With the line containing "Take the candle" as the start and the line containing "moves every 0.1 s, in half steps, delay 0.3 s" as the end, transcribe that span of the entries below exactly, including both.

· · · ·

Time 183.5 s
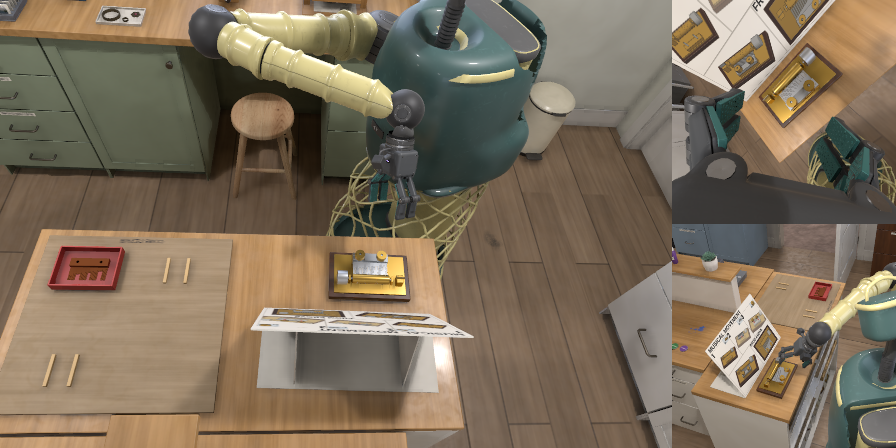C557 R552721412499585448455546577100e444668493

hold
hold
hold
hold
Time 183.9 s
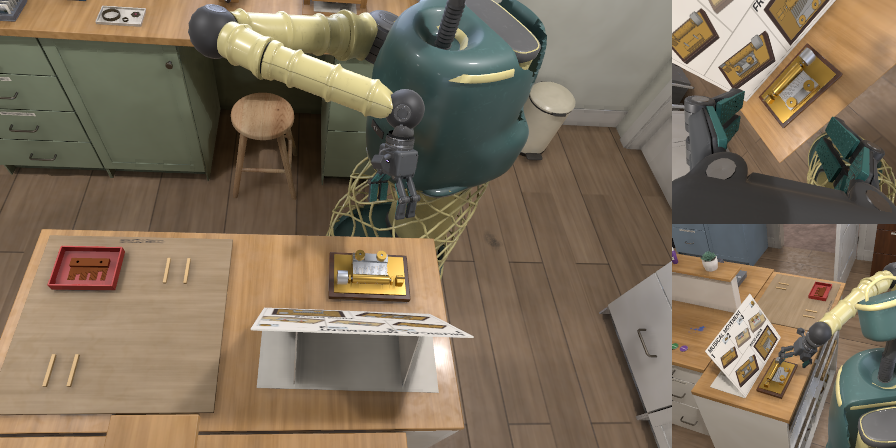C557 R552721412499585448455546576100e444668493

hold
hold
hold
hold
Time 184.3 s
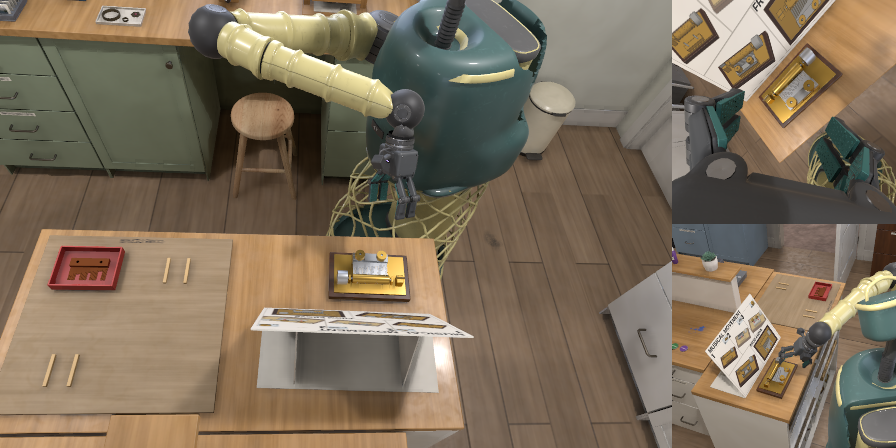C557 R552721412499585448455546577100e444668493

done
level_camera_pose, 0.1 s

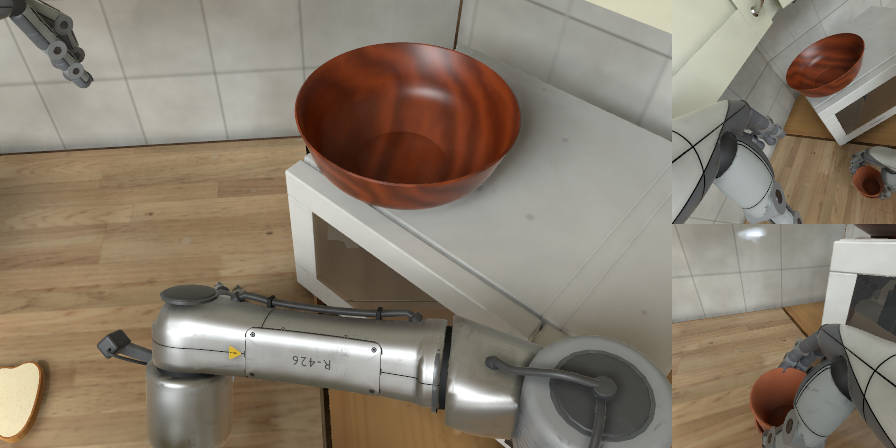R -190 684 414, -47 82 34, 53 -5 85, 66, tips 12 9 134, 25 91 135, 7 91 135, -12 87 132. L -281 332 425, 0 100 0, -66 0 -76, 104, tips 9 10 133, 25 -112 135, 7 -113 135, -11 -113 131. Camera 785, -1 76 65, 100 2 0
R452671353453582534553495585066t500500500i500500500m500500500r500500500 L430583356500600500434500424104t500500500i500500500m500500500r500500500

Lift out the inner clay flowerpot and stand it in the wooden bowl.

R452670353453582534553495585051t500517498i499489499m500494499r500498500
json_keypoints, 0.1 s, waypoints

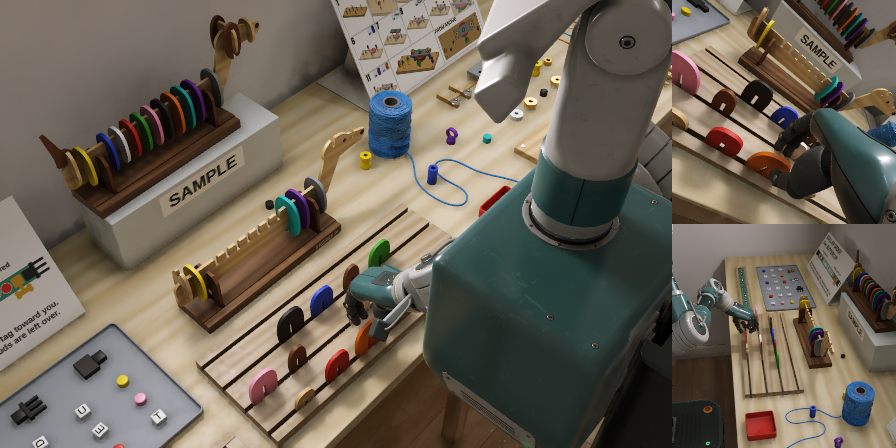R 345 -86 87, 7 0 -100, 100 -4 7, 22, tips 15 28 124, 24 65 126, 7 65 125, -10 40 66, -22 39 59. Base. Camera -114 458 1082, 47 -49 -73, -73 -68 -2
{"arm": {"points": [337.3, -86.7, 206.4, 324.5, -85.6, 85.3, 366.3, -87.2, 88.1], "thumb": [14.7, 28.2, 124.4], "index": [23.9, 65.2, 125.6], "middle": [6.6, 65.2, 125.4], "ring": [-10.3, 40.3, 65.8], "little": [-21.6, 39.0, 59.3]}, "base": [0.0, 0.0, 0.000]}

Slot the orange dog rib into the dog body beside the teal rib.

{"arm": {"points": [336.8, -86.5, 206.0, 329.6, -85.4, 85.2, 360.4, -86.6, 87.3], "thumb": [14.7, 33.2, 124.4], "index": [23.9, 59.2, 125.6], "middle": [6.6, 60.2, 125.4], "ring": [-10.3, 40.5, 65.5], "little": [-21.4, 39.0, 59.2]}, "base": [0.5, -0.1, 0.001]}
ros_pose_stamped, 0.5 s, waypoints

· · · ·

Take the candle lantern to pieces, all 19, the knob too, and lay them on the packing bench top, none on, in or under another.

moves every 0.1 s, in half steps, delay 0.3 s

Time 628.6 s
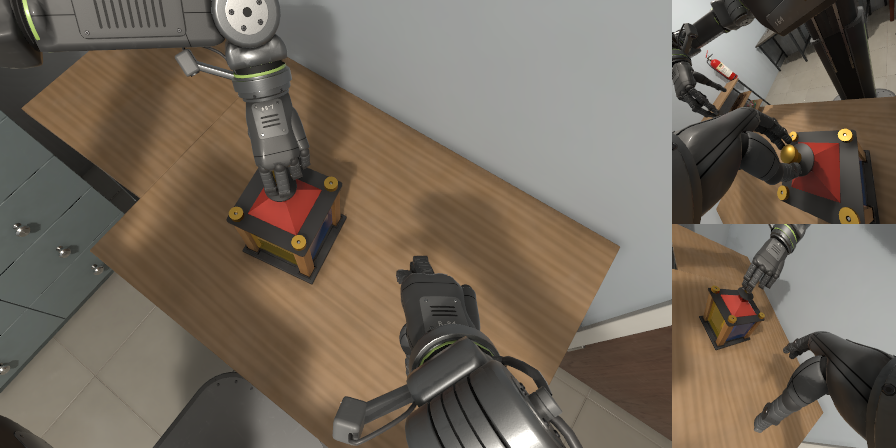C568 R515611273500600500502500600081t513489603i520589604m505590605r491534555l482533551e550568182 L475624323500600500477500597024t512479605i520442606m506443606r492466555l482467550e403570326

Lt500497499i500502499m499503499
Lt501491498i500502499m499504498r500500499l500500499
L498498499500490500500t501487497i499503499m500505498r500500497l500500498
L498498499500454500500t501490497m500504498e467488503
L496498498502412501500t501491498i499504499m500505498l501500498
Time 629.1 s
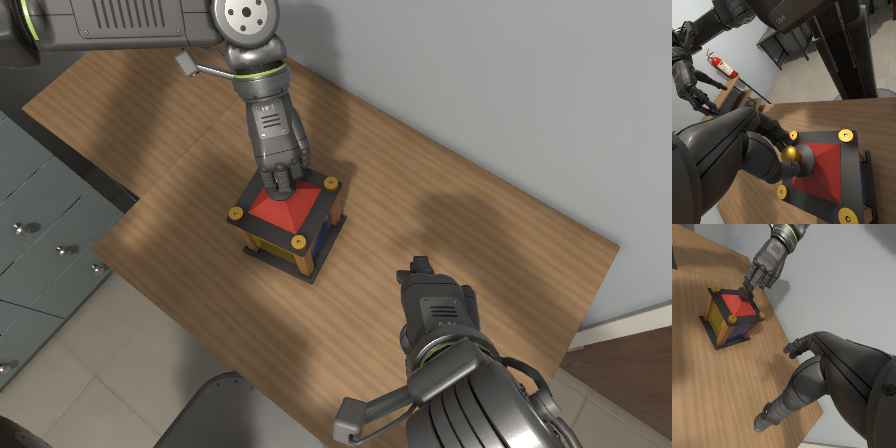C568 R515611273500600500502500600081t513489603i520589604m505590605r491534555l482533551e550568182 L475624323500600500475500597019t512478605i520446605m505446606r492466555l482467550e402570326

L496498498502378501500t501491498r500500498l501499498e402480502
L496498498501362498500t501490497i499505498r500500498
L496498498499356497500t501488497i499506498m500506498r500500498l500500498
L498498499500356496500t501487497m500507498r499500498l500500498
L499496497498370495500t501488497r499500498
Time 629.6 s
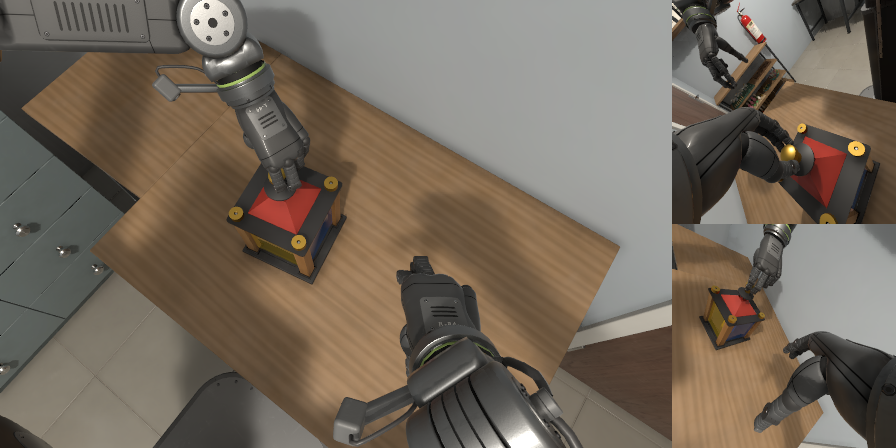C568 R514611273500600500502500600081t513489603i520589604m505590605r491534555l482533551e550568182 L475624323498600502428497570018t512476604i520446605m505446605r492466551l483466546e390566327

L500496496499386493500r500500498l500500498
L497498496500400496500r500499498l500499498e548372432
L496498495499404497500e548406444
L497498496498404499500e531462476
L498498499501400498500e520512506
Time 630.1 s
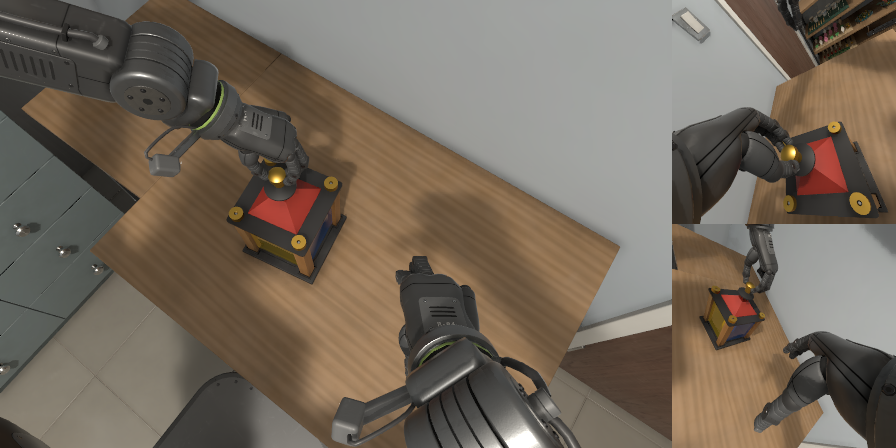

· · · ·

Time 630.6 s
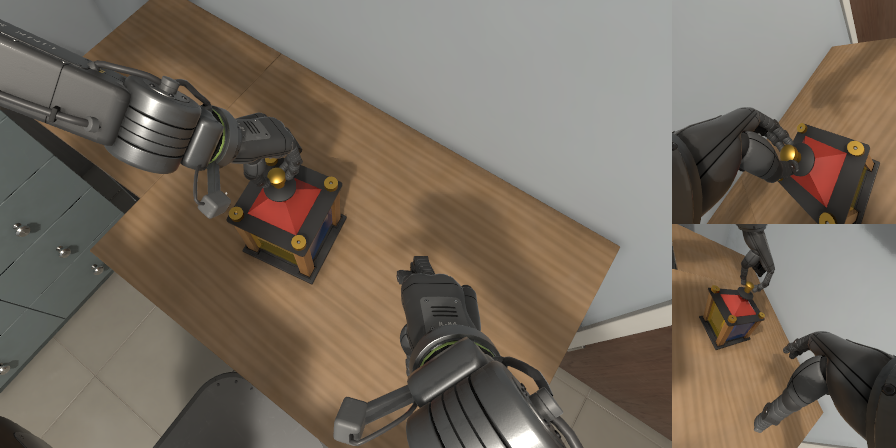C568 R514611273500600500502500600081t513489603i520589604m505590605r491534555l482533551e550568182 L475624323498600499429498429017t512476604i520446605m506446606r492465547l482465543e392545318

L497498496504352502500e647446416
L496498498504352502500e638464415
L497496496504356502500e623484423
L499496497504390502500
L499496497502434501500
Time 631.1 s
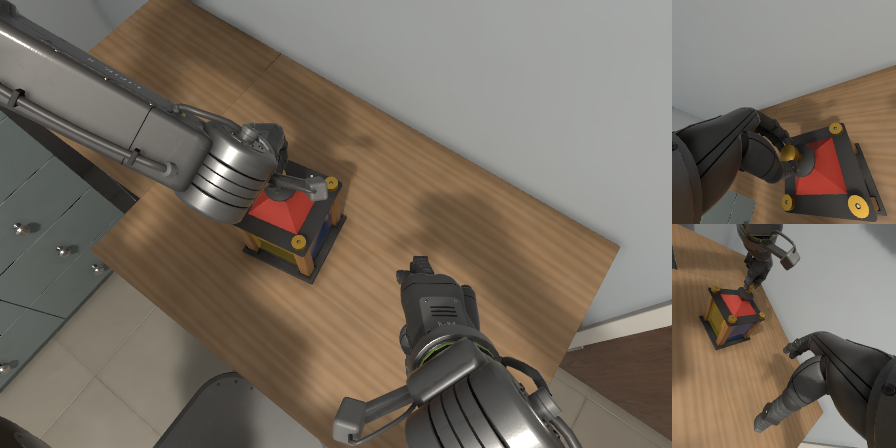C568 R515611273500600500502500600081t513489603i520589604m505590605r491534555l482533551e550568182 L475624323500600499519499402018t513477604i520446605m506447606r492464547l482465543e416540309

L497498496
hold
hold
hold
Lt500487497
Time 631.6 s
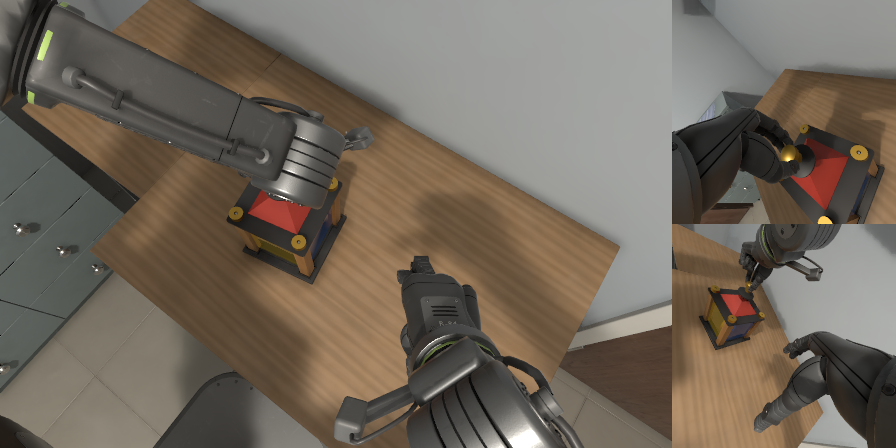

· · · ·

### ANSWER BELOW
Take the candle lantern to pieces, all 19, the knob too, and lay them on the packing bench top, none on, in or under another.

moves every 0.1 s, in half steps, delay 0.3 s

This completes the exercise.